Help

The "Logout" policy trigger will be removed in a future release.

claudiogardini
Contributor

Posted on ‎05-04-2020 02:18 AM

Hi all,

I've just seen the News that the Logout Trigger will be removed in the Future. Is there a underlying Reason for this (eg. change in Apple Security)?

Do we know in which release the Trigger will be removed?

Labels:
1 REPLY 1

mike_paul
Contributor III
Contributor III

Posted on ‎05-07-2020 02:03 PM

Hey @claudiogardini, thanks for the post and asking the question. You are correct that we didn't provide much information around our reasoning for planning to remove that functionality in an upcoming release. We are currently unsure on when this work will be complete and it will take us a little while to get there but we always like to give a heads up around future removal plans.

For recap the Jamf Pro 10.21 release notes stated:

Login/logout hook settings for background actions and user actions—The Perform login hook actions in background and Display status of login/logout hook actions to users checkboxes will be removed in a future release. Logout policy trigger—The "Logout" policy trigger will be removed in a future release.

To be as clear and candid about it as we can I'll give a brief rundown on why:
1. Per Apple, Login and logout scripts are a deprecated technology, technically they still kind of work but are much less reliable than they previously were
2. Starting with any newer macOS (10.14+) with PPPC/TCC requirements they do not allow for these processes to be ran while NOT in the background if they are doing anything that interact with these newly protected areas.

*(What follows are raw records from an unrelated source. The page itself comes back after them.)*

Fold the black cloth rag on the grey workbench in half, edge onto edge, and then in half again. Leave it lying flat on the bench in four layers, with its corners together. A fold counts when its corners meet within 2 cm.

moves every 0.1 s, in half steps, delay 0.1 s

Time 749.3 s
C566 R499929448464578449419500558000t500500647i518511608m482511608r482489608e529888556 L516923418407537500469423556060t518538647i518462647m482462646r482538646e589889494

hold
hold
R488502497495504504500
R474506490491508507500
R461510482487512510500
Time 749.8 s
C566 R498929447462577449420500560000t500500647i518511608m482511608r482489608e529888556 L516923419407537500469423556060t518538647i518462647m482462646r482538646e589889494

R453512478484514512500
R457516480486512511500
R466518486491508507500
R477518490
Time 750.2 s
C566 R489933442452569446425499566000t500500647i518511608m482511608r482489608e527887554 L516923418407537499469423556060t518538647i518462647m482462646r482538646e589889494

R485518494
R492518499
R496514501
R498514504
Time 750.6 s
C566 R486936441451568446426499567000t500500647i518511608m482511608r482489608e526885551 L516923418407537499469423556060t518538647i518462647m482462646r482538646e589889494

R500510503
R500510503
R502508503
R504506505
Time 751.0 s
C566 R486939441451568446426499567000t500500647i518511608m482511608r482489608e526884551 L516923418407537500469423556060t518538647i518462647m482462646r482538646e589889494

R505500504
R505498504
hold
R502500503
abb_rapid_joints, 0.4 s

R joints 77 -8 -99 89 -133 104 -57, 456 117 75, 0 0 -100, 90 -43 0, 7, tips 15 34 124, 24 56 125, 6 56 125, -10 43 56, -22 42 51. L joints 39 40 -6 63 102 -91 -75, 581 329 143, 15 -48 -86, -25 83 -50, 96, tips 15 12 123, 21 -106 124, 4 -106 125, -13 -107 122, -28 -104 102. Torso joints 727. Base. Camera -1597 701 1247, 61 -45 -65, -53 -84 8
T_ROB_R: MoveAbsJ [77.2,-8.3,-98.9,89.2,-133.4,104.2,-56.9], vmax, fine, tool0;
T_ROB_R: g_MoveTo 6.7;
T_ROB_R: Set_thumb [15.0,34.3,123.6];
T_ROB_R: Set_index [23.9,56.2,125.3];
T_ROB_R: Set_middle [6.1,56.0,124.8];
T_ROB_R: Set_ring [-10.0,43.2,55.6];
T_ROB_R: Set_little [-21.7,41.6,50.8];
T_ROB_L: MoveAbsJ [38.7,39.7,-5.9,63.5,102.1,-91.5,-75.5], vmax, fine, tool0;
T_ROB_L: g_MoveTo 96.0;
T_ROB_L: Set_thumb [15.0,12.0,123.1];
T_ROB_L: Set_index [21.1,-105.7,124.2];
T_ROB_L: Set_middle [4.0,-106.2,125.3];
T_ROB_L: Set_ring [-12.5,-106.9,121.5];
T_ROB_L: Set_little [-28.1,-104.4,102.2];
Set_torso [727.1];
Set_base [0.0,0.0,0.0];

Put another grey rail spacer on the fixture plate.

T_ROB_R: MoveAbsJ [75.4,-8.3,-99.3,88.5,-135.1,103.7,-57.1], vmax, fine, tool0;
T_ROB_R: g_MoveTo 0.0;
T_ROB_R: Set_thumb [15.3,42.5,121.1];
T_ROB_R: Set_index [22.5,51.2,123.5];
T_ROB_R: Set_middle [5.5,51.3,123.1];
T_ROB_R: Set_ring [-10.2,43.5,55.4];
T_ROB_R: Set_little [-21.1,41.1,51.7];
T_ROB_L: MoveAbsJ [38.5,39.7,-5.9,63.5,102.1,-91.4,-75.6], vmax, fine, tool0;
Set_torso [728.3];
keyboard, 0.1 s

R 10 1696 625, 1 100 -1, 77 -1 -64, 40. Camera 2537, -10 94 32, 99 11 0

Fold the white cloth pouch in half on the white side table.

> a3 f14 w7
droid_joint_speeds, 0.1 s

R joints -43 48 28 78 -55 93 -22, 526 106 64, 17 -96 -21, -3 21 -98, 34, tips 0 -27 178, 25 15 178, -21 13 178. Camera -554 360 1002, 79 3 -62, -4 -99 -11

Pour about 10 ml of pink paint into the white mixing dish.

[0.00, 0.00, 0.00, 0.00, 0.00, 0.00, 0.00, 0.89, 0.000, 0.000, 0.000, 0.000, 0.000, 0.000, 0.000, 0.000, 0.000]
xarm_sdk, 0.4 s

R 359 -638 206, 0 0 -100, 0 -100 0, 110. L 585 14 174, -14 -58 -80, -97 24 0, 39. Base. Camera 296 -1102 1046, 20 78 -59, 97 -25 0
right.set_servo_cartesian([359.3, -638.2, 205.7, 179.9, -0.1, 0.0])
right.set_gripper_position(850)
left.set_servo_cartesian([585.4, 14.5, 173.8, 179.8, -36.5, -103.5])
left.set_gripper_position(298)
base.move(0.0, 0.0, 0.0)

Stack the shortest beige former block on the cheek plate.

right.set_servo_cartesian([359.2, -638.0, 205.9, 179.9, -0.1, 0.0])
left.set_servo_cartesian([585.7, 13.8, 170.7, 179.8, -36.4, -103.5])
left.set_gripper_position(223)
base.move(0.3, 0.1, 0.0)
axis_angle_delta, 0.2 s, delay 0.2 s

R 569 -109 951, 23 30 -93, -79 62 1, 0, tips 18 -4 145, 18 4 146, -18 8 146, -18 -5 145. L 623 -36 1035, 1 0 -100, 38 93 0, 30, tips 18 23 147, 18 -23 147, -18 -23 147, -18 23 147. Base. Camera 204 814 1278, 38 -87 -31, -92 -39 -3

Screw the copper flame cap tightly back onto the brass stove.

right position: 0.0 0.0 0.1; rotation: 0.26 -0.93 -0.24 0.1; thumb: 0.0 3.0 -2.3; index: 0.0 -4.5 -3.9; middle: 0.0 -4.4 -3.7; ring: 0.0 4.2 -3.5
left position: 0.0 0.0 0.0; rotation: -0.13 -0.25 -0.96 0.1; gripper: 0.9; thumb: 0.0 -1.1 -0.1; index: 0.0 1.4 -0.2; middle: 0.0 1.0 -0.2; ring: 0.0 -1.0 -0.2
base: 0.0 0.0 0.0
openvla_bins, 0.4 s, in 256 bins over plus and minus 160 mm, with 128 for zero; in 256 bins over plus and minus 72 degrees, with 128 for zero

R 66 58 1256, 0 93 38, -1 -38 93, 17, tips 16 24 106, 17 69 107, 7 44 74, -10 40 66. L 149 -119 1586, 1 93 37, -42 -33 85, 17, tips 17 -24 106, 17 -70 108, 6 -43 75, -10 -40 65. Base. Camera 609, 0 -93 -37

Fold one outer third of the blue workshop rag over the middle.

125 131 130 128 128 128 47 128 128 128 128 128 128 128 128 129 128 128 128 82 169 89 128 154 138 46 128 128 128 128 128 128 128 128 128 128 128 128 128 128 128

For example running a policy that is mounting an smb distribution point would fail if not ran in the background.
3. So that means that all process must be ran in the background so we are going to remove the ability disable that as its a global setting
4. Since everything will be ran in the background it won't be able to hold any processes so any policy that ran at logout that didn't complete in the short bit it takes to finish logging out/shutting down would fail. Which would be the large majority of things. The end result of a Login is the user is on a booted computer so it doesn't run this risk so we will keep that.
5. "Display status of login/logout hook actions to users" is part of this non-background stuff and also very limited on functionality and minimally used so we figured we yank while we were there too.

I hope this helps clear up why we are moving this direction.